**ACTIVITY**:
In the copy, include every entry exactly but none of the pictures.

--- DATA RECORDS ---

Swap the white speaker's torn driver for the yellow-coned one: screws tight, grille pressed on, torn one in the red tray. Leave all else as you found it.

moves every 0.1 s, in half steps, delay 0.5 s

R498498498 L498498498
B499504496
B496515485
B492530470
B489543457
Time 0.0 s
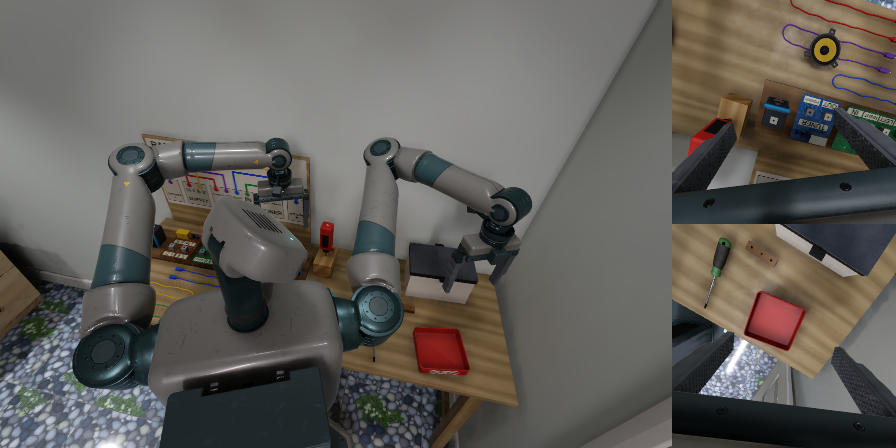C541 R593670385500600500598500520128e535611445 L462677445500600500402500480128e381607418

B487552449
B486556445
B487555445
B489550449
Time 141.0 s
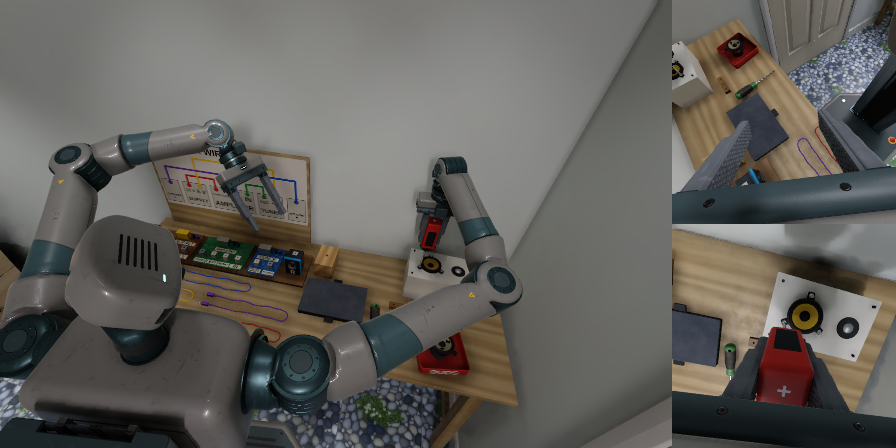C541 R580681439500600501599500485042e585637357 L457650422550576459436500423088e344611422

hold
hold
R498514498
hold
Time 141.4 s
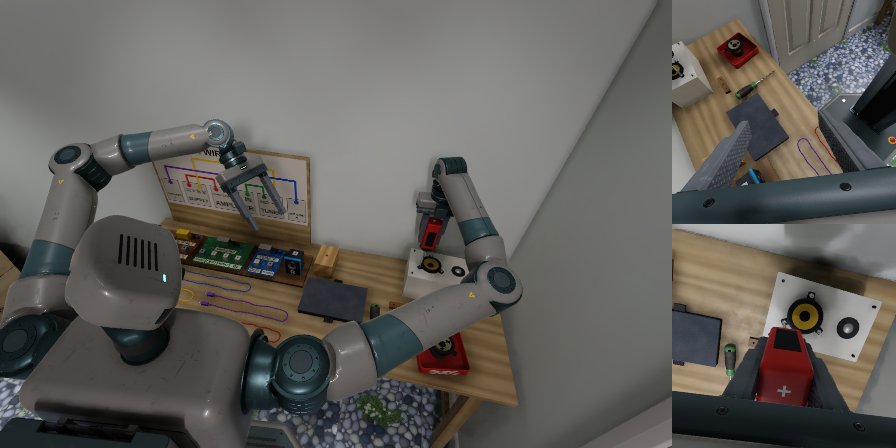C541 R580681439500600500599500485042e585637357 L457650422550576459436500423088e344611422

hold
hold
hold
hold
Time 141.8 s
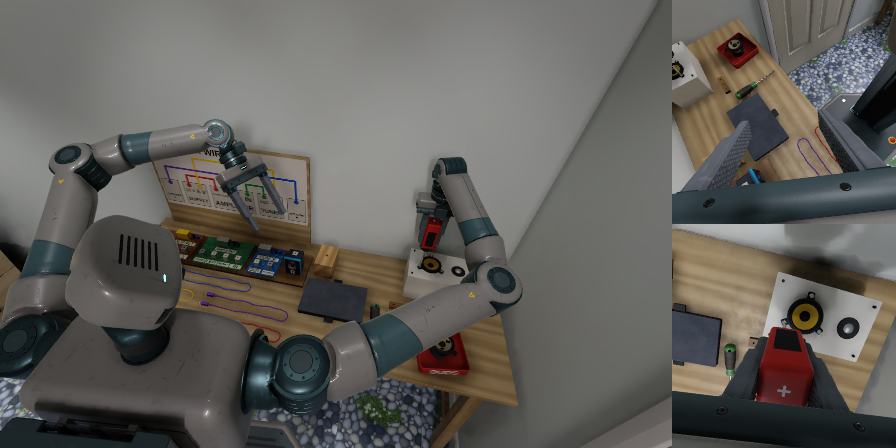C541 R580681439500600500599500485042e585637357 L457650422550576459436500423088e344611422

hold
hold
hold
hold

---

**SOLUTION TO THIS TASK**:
Swap the white speaker's torn driver for the yellow-coned one: screws tight, grille pressed on, torn one in the red tray. Leave all else as you found it.

moves every 0.1 s, in half steps, delay 0.5 s

R498498498 L498498498
B499504496
B496515485
B492530470
B489543457
Time 0.0 s
C541 R593670385500600500598500520128e535611445 L462677445500600500402500480128e381607418

B487552449
B486556445
B487555445
B489550449
Time 141.0 s
C541 R580681439500600501599500485042e585637357 L457650422550576459436500423088e344611422

hold
hold
R498514498
hold
Time 141.4 s
C541 R580681439500600500599500485042e585637357 L457650422550576459436500423088e344611422

hold
hold
hold
hold
Time 141.8 s
C541 R580681439500600500599500485042e585637357 L457650422550576459436500423088e344611422

hold
hold
hold
hold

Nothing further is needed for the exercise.